Der Westen hatte uns bereits vor Beginn der Golfkrise vergessen. Als die USA den Dialog mit der PLO suspendierten, hat kein anderer westlicher Staat etwas getan, um aus der festgefahrenen Situation herauszuhelfen. Das hat mit der Position, die wir während der Golfkrise eingenommen haben, gar nichts zu tun. Die hat höchstens als Vorwand gedient. Wir haben von Anfang an klargemacht, daß wir die Besetzung von Kuwait nicht gutheißen, daß wir für eine friedliche Lösung sind und daß sich die westlichen Länder aller Probleme in der Region annehmen müssen. Die PLO ist jetzt keineswegs schwach. Und dieser ganze Unsinn, daß man eine „alternative Führung“ [der Palästinenser in den besetzten Gebieten, d. Red.] bilden muß, wird natürlich zu gar nichts führen.
Welches sind denn derzeit die Verbündeten der PLO?
Die arabischen Regierungen, die sich auf der Seite der USA am Krieg beteiligt haben, sind die schwächsten.
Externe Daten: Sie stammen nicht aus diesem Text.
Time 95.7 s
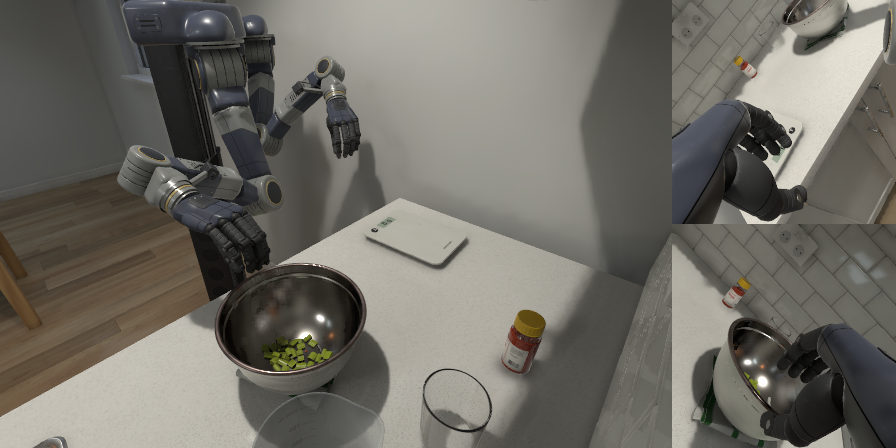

Die müssen sich jetzt vor ihren Bevölkerungen für ihre Beteiligung an diesem Krieg rechtfertigen. Jetzt können sie zeigen, wie ernst sie es mit der Lösung anderer Probleme in der Region meinen. Ich glaube, daß man das Palästinaproblem heute mehr und mehr als ein gesamtarabisches Problem versteht.
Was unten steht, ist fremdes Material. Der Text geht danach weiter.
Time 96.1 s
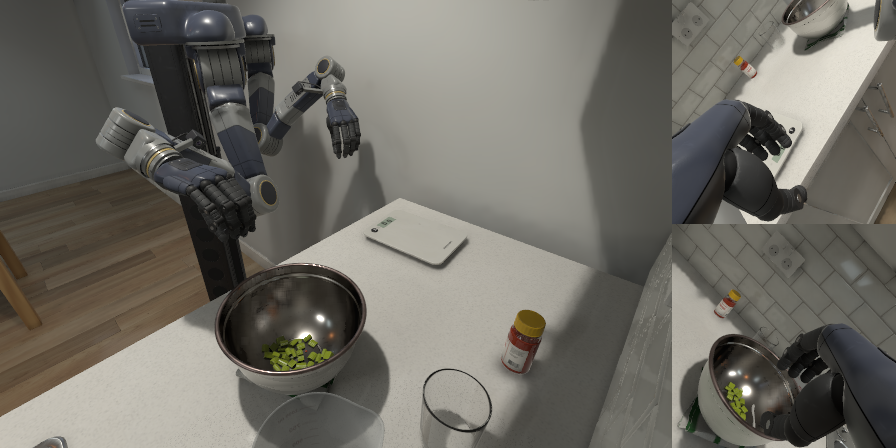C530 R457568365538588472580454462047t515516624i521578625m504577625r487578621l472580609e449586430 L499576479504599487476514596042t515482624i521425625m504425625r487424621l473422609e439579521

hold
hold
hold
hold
Wird sich die PLO, wie jetzt zu hören war, vom Irak distanzieren und erneut eine Annäherung an Ägypten und Syrien suchen?
Wir distanzieren uns von niemandem, und wir nähern uns an niemanden an. Wir sind palästinensische Nationalisten, und wir werden weiterhin für die Interessen der Palästinenser eintreten.
Die israelische Regierung will eine „Bantustan-Lösung“
Die israelische Regierung hat während der Golfkrise klargemacht, daß sie an separaten Friedensverträgen mit den arabischen Staaten interessiert ist, die PLO schließt sie jedoch aus jedem Verhandlungsprozeß aus.
Das war ja schon immer die israelische Politik. Aber die PLO besteht nicht einfach aus einer Ansammlung von Politikern. Sie ist eine Einheit, und sie repräsentiert ein ganzes Volk. An den Rechten dieses Volkes kommt niemand so einfach vorbei. Unser Programm ist gemäßigt und flexibel und an dem Ziel ausgerichtet, auf der Basis der gegenseitigen Anerkennung zweier Staaten — eines israelischen und eines palästinensischen — endlich wirklich Frieden zu finden. Wenn die israelische Regierung von „alternativer Führung“ spricht, dann meinen sie ja nicht andere Führungsleute, sondern ein anderes Programm: eines, das weniger akzeptiert als Selbstbestimmung und Unabhängigkeit der Palästinenser. Sie wollen eine „Bantustan-Lösung“, eine sogenannte „Autonomie“ unter israelischer Besatzung.
Die Regierung Schamir spricht von Wahlen in den besetzten Gebieten...
Lassen Sie mich dazu folgendes sagen: Wir haben Wahlen in den besetzten Gebieten verlangt — unter internationaler Aufsicht, wie in Namibia, wirklich freie demokratische Wahlen unter Aufsicht der UNO, damit die Palästinenser in den besetzten Gebieten ihre politische Vertretung selbst bestimmen können. Zur Erinnerung: Als unsere Leute in den besetzten Gebieten ihre Kommunalregierungen gewählt haben, waren das zu über 90 Prozent Unterstützer der PLO. Die Israelis haben sie deshalb abgesetzt, viele von den Stadträten wurden aufgelöst. Statt dessen haben sie israelische Militärs für diese Positionen ernannt. Wir verlangen nach wie vor freie Wahlen in den besetzten Gebieten.
Wird die PLO ihre Botschaft in Kuwait jetzt wieder eröffnen?
Wir haben unsere Botschaft in Kuwait nie geschlossen.
Das Interview führte Nina Corsten in Tunis.